Re: [precis] Secdir last call review of draft-ietf-precis-7564bis-07

Hi John,

Thanks for your note, and my apologies for the slow reply. Comments inline.

On 6/13/17 7:02 PM, John C Klensin wrote:



--On Tuesday, June 13, 2017 17:02 -0600 Peter Saint-Andre
<stpeter(_at_)stpeter(_dot_)im> wrote:

Hi Matt, thanks for the review - it's much appreciated.

Just so you know: through discussion of Daniel Migualt's
secdir review of 7700bis (we're progressing them all together
this time!), I realized that it might be help to add another
example of visually confusing characters to 7564bis, so I plan
to mention CYRILLIC SMALL LETTER A U+0430 vs. LATIN SMALL
LETTER A U+0061 (which will be more familiar to readers than
the Cherokee characters already in the document).


Peter,

I don't want to throw the proverbial spanner in the works, but,
just as things changes just as the original PRECIS documents
were being published, I wonder if some other things that appear
to be in process now could do it to us again.  

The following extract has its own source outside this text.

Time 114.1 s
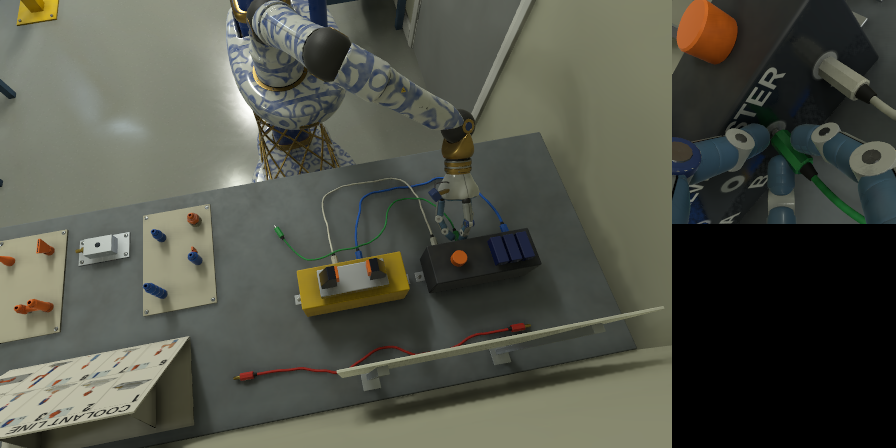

For example, consider draft-freytag-troublesome-characters.
Despite having contributed to it and expecting to continue to do
so, I've got some misgivings about the document and proposed
registry as IETF work but, if it were to be adopted, it seems to
me that it would be useful for the PRECIS documents to
normatively reference it, especially for Identifier Class.

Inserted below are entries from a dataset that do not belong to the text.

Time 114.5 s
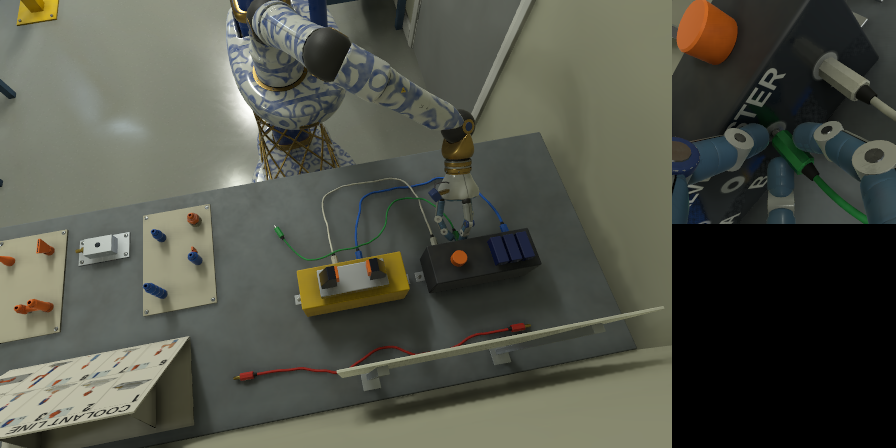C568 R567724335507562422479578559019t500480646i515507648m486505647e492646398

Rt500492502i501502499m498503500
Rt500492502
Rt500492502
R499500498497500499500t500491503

Given that we're dealing with a seemingly tenuous hypothetical, the best
approach might be for that I-D (if eventually published as an RFC) to
update the relevant PRECIS and IDNA RFCs? We'll need to do that for the
IDNA RFCs anyway because they're not currently under revision, as the
PRECIS RFCs are.

 To
some extent, that draft is a remedy for some of the issues
raised in the long-stalled draft-klensin-idna-5892upd-unicode70,
but it doesn't make those issues, and the lack of
comprehensiveness of normalization, go away.

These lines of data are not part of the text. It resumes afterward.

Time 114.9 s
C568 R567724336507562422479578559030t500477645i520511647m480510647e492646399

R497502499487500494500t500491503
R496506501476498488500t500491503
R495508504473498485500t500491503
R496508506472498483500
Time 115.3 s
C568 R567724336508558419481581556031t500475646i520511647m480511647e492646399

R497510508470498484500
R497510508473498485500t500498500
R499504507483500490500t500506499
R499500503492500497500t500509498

I'm not sure that anything could make those issues go away.

Probably less important, but it might be advantageous to
incorporate some of the "whatever decisions you make, people
will probably hold you accountable if there are problems" tone
of draft-klensin-idna-rfc5891bis into the PRECIS documents.  It
might even be that RFC 7940, possibly supplemented by
draft-freytag-lager-variant-rules, would be a better, or at
least useful alternative, way to present some or all of the
PEECIS rule sets than the current approach.


One question in my mind is whether an approach such as that of RFC 7940
is so much better that it's worth scrapping / rewriting the PRECIS bis
I-Ds along those lines. Right now it's not even clear what criteria we'd
use to judge "better" or "useful" here - presumably specification
clarity and precision, algorithmic completeness, and reduced error rates
in code implementations might factor into the decision. But I don't
sense that we have a good handle on making these decisions yet. Another
tradeoff here is making the relatively small fixes to the PRECIS RFCs in
a relatively short amount of time (measured in IETF years) vs. making a
larger overhaul in a longer amount of time (and whether there is
sufficient energy to do so). Given our track record in
internationalization, I'd prefer to get these PRECIS fixes done now and
then look at a larger effort.

On a somewhat different topic, the Greek, Latin,  and Cyrillic
scripts are so closely related that finding examples of pairs of
similar-looking characters is in the low-lying fruit category
because the similarities are not coincidences but the result of
derivation and extensive borrowing (something of the same thing
can be said for the Latin-Cherokee relationship, at least in
printed, rather than cureive, forms).


Indeed.

 The examples that may be
more scary, just because there is no evolutionary theory to
predict were to look, would be things like the resemblances
among the Latin U+006F, the Lao U+0ED0, the Ethiopic U+12D0, the
New Tai Lue U+19D0, and of course the ASCII/European digit
U+0030 and probably many more, with the group perhaps best
described as "open circle graphemes" or something like that.


Well, circles are common enough, so it's reasonable that they'd show up
in many different contexts as both letters and numbers (which is why we
have confusion between the letter "O" and the number zero even in the
basic Latin repertoire) and even as punctuation marks and symbols. But I
like the examples you've mentioned and will add them to 7564bis to
further illustrate the problem, all the while understanding full well
that a complete list of examples or an explanation of why such examples
are problematic is outside the scope of this specification (which is why
we point to UTR36 and UTS39).

Peter